Любимая, разрешаешь ли ты мне от всего сердца
жить так, именно так, каждый час, как я жил до сих пор без тебя?!?
Без жертв, которые бы я должен был приносить во имя моего нового, глубокого «влечения» к тебе?!?
Освобождаешь ли ты меня действительно, в то же самое время связывая меня своей неописуемой новой личностью, связывая меня, удерживая от всего другого?!
Может ли твое торжество быть моей безграничной свободой?! Вряд ли.
Когда я постоянно возвращался к тебе после своих странствий?!? Подумай, как ты меня тогда побеждала.
Любимая, можешь ли ты ждать, пока я покину все остальное в жизни, что, может быть, для моей жизни так же необходимо, как твое верное ожидание? Можешь ли ты мне даровать все, в чем я действительно нуждаюсь, и ни в чем не отказать мне пугливо?!?
Может ли мое развитие в мире стать для тебя важнее, чем удобства твоего собственного существования?!
Можешь ли ты переживать в себе мое постоянное развитие, тихо страдая, или без страдания, как свое собственное, высочайшее бытие?!
Можешь ли ты идти со мною с любовью, обогащенная, туда, куда ты не в силах пойти?!? Может быть, даже не должна?!?

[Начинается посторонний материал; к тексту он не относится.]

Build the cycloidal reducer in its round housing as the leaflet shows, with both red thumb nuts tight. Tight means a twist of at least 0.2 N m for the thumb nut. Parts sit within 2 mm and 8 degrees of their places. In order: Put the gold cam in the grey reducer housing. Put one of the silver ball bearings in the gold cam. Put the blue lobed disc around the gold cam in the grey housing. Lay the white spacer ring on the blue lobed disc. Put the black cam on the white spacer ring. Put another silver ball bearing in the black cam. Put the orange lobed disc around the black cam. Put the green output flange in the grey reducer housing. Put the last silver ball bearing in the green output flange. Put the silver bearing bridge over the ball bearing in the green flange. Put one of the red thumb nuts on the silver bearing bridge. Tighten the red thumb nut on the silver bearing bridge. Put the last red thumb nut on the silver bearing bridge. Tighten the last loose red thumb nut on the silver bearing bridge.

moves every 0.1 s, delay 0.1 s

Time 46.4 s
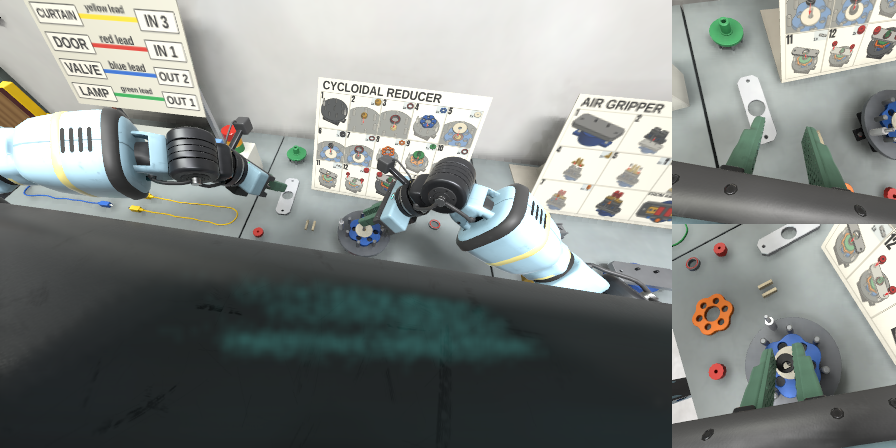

Можешь ли ты мне даровать ту новую стихию, которая станет для моей жизни тем же, чем является пенящаяся горная вода для форели?!
Может ли все мое правдивое бытие стать для тебя важнее твоего удобного для тебя, личного, однозвучного счастья?!?
Скажи мне откровенно: да. И я постараюсь жить так, чтобы ты при этом испытании не слишком позорно провалилась!